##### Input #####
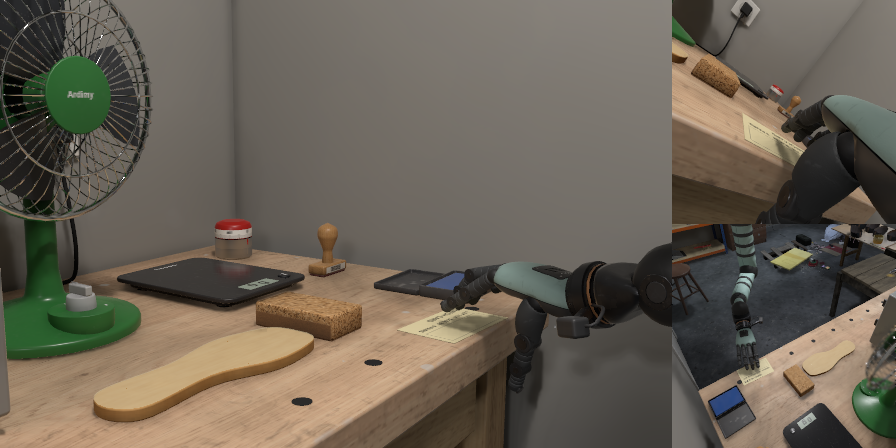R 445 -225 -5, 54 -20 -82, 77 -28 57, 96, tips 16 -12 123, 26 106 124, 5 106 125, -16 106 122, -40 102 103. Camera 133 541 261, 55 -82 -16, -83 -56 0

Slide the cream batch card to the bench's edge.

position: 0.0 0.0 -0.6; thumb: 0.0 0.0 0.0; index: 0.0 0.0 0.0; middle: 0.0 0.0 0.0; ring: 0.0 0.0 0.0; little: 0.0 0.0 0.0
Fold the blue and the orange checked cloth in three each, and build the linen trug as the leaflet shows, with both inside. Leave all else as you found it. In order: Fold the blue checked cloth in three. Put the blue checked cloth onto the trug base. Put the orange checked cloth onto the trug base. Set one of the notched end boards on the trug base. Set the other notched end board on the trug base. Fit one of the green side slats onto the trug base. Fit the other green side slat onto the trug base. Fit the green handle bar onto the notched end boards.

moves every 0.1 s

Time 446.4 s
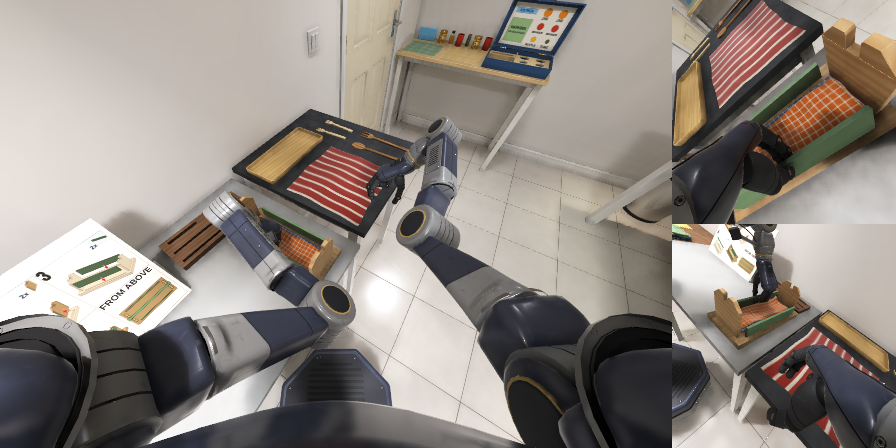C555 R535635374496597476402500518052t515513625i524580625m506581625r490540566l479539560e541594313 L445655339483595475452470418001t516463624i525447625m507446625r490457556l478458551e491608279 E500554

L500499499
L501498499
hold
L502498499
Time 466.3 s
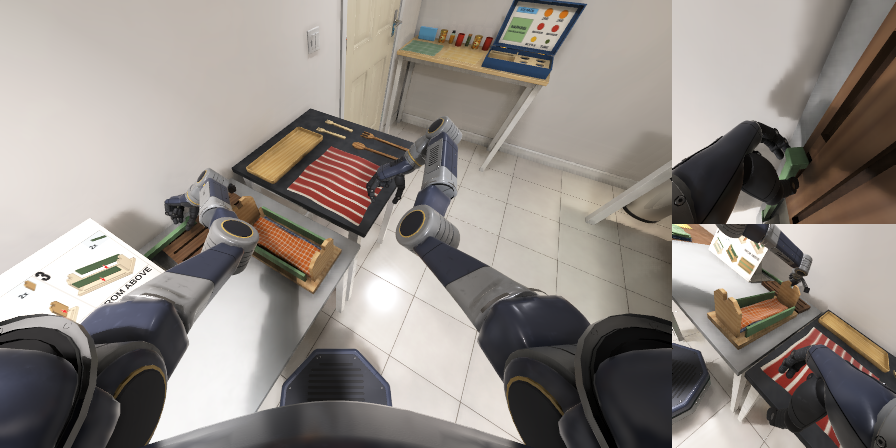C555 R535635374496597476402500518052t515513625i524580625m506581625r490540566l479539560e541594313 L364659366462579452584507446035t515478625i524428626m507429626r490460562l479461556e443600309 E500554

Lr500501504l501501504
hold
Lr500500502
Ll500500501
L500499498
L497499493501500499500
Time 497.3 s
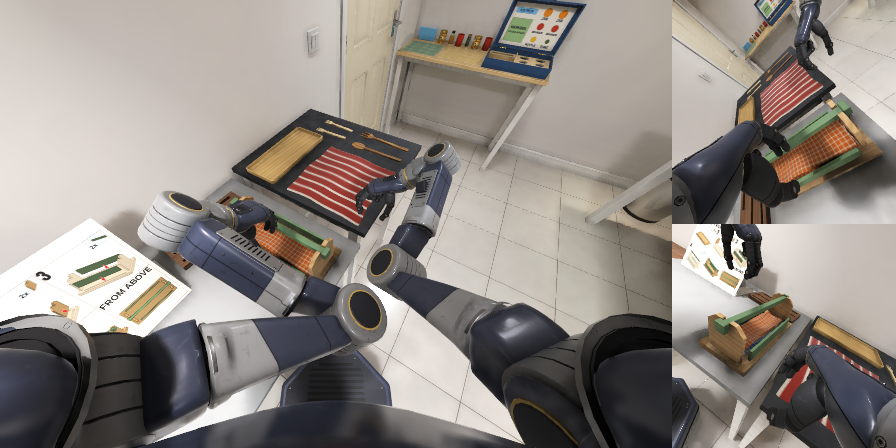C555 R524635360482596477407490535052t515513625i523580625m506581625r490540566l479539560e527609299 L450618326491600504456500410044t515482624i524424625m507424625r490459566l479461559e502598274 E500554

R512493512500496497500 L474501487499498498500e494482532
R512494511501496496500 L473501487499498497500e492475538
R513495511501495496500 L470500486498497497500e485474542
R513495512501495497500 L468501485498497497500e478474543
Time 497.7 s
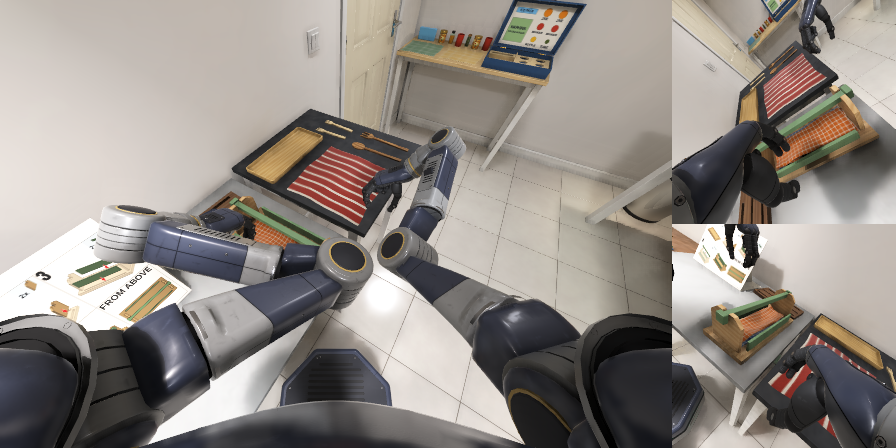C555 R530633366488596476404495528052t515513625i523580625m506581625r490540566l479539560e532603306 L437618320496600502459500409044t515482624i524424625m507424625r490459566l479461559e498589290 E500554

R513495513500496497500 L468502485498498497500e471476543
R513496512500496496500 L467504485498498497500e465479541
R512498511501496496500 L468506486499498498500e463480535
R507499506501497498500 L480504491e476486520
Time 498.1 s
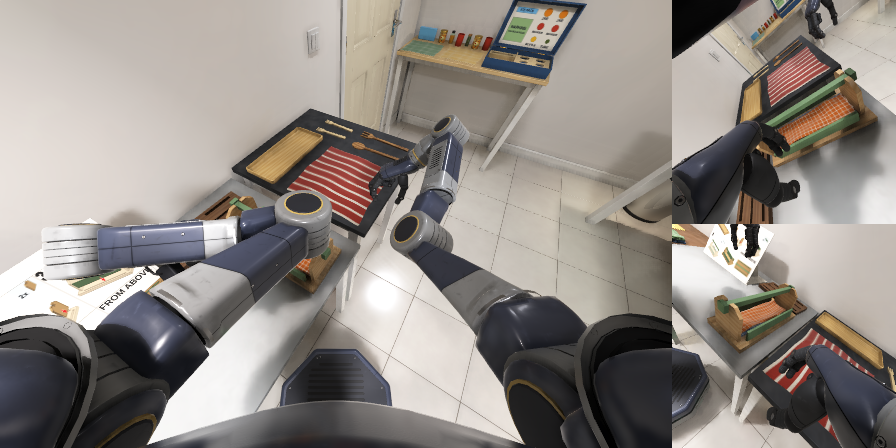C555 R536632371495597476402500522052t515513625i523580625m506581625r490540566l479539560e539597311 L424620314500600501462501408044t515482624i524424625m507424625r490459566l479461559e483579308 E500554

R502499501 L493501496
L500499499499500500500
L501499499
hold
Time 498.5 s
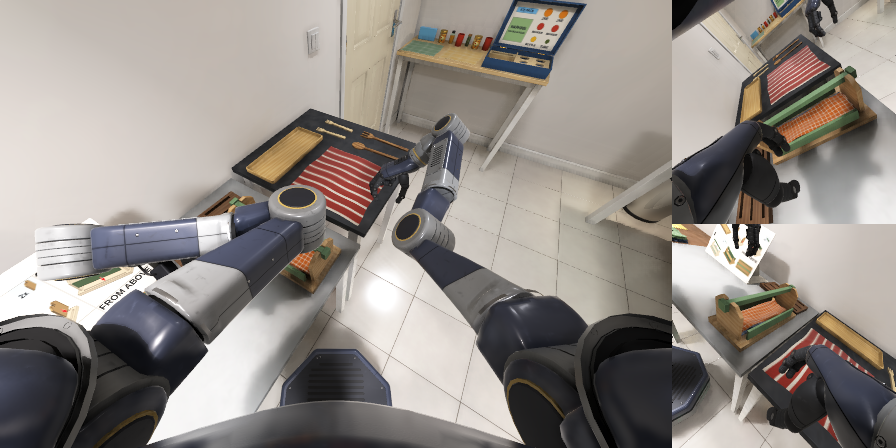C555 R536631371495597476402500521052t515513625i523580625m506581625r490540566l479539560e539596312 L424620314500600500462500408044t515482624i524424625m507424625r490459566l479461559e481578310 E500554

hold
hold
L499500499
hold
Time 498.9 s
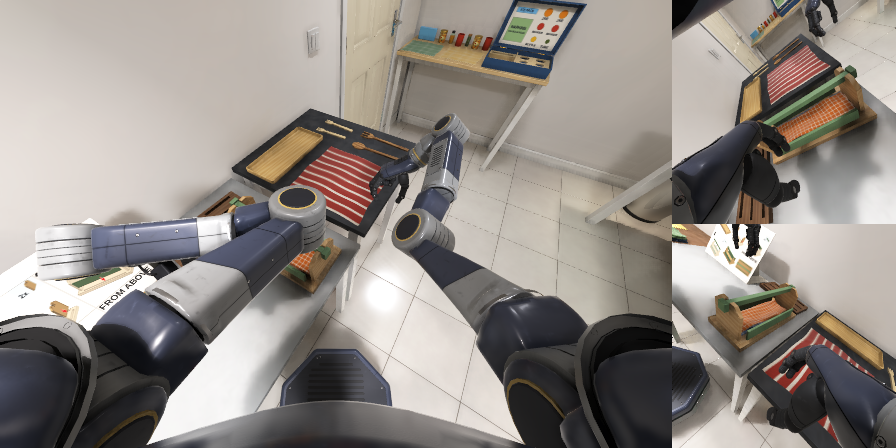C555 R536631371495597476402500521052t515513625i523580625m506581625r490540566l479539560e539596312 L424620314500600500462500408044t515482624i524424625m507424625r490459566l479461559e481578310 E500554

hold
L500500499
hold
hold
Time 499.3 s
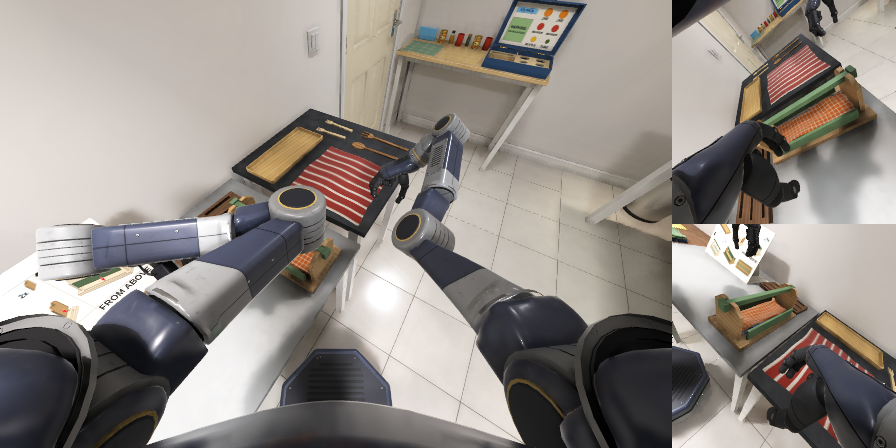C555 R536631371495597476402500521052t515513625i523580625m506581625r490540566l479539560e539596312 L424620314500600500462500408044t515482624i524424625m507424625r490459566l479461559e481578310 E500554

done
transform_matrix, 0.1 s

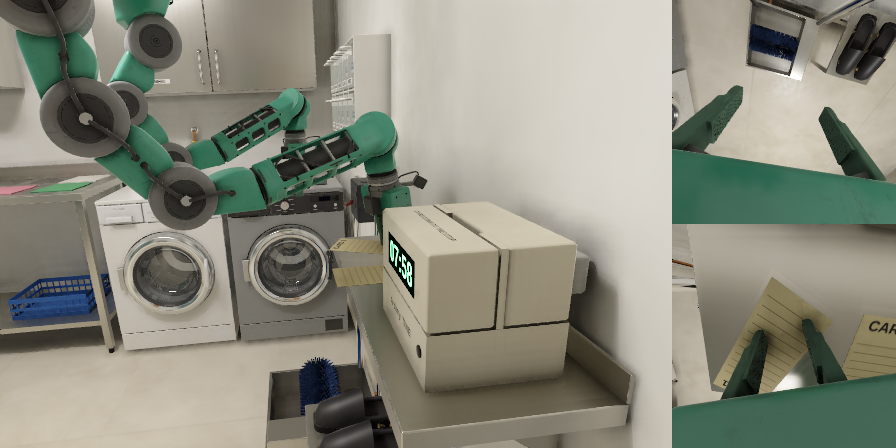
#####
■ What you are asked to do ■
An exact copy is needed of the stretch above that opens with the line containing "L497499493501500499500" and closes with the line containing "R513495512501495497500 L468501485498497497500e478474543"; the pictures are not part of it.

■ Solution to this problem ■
L497499493501500499500
Time 497.3 s
C555 R524635360482596477407490535052t515513625i523580625m506581625r490540566l479539560e527609299 L450618326491600504456500410044t515482624i524424625m507424625r490459566l479461559e502598274 E500554

R512493512500496497500 L474501487499498498500e494482532
R512494511501496496500 L473501487499498497500e492475538
R513495511501495496500 L470500486498497497500e485474542
R513495512501495497500 L468501485498497497500e478474543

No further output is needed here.